After leaving the Air Force, Jim enrolled in a doctoral program in physics at Kansas State University, completing all but his dissertation. When he decided to leave the doctoral program, his advisor steered him to an opening at Kansas State Teachers College.

Jim was interested in teaching—not research. During a recorded interview, Jim assessed his time at ESU: “I could not have found a better job. If you can imagine a job where you can do what you want when you want to do it, and you got paid, too. . . . If I had gone to a [research] university, I would have taught one course and spent the rest of my time writing proposals.”

His colleague on the faculty, DeWayne Backhus, recalls, “The first ten-hour calculus-based lecture/laboratory course sequence in physics was his ‘baby.’ So that course staple in his teaching assignment put an imprint on the aspiring physics majors, and also launched the programs for our pre-engineering and dual-degree engineering program concentrators.”

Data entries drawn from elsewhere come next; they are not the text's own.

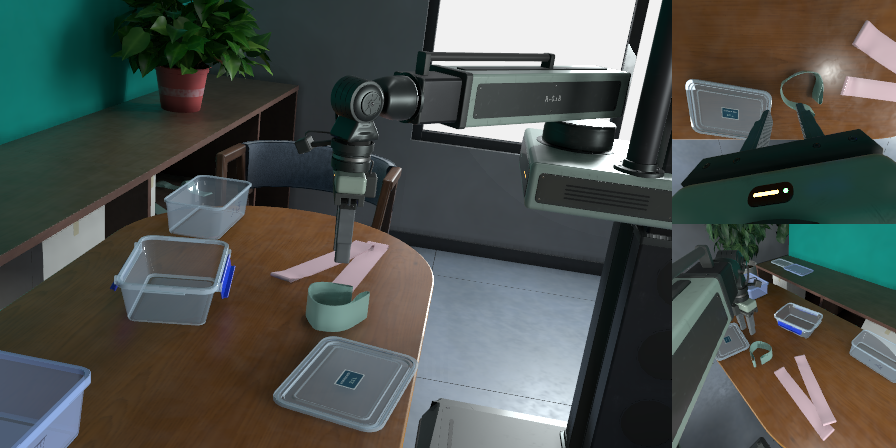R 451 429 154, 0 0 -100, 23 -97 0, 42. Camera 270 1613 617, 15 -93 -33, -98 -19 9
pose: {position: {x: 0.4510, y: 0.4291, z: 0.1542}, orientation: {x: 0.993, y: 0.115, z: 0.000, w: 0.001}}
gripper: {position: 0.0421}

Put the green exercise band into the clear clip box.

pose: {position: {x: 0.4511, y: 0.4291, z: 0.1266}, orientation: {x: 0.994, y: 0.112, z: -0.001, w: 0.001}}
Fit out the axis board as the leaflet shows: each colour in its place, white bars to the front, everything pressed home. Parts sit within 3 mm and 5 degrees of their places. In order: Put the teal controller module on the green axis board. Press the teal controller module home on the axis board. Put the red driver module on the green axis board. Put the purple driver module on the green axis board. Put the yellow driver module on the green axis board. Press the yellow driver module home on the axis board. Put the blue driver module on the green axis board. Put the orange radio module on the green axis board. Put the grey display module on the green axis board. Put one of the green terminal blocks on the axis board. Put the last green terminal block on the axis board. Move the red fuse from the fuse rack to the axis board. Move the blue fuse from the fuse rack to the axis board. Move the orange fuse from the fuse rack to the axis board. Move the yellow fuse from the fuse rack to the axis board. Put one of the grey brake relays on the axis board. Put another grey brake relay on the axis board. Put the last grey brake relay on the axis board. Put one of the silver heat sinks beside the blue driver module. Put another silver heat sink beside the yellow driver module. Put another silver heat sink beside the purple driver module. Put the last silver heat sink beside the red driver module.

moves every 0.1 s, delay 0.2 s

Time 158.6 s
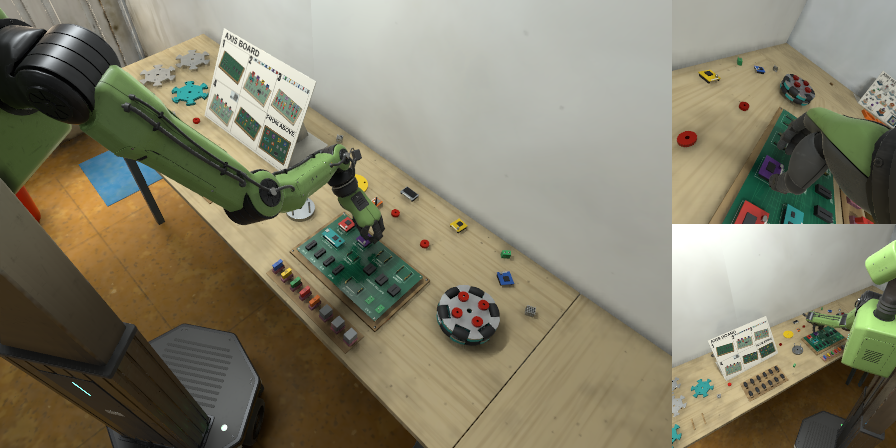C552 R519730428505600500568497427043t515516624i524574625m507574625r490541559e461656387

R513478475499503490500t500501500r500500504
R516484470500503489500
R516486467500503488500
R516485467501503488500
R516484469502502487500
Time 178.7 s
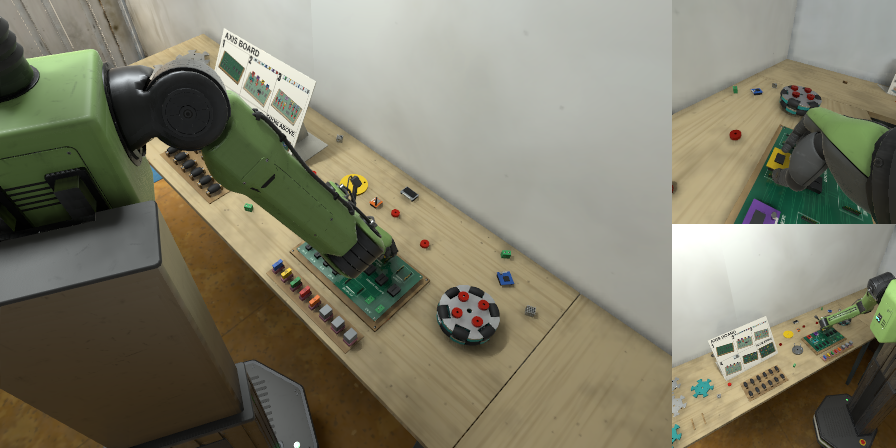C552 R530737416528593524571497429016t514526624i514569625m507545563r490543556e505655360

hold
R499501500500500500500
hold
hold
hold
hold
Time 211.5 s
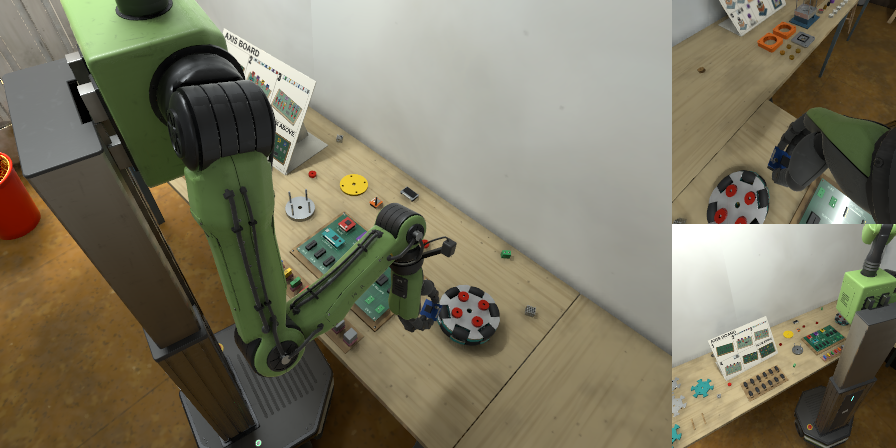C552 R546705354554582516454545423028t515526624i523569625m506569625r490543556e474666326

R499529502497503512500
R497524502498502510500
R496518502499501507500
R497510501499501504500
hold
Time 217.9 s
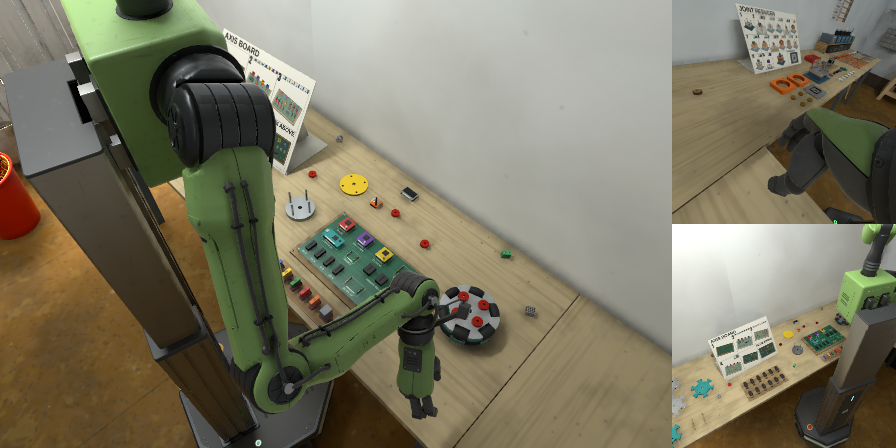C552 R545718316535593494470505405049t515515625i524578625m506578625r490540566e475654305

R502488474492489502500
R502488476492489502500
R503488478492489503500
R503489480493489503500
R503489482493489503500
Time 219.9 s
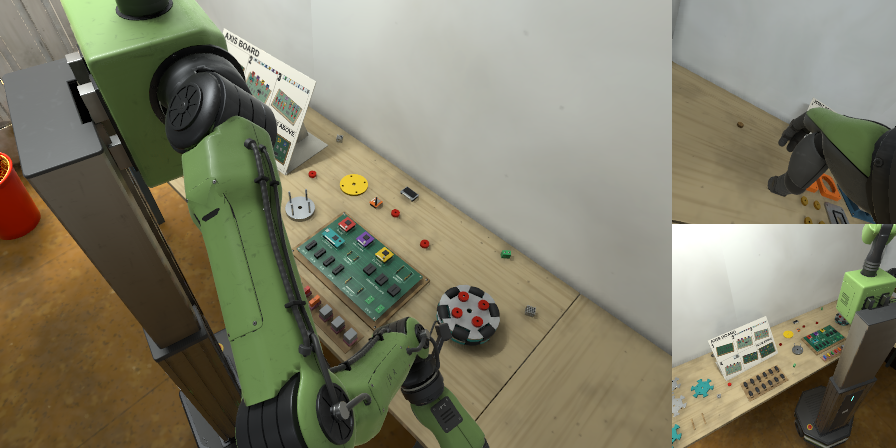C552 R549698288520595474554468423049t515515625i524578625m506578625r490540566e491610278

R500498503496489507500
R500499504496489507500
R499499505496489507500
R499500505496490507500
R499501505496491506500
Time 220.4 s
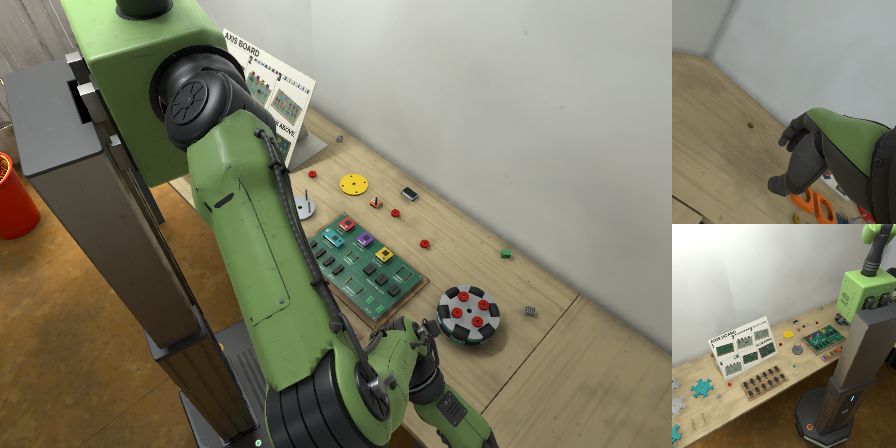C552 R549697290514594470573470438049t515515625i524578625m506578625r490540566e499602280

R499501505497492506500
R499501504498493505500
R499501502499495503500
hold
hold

Jim was the principal advisor for students in the master’s degree program with a physics emphasis; he also helped to develop the photography program at the university. According to Backhus, “When the physical sciences were the photography course ‘home,’ Jim either solely or teamed with a faculty member from the Department of Art to teach the lecture and laboratory components of that program. Jim knew the technical aspects of optics, and the art faculty colleague assisted with the compositional aspects and other elements of critique.”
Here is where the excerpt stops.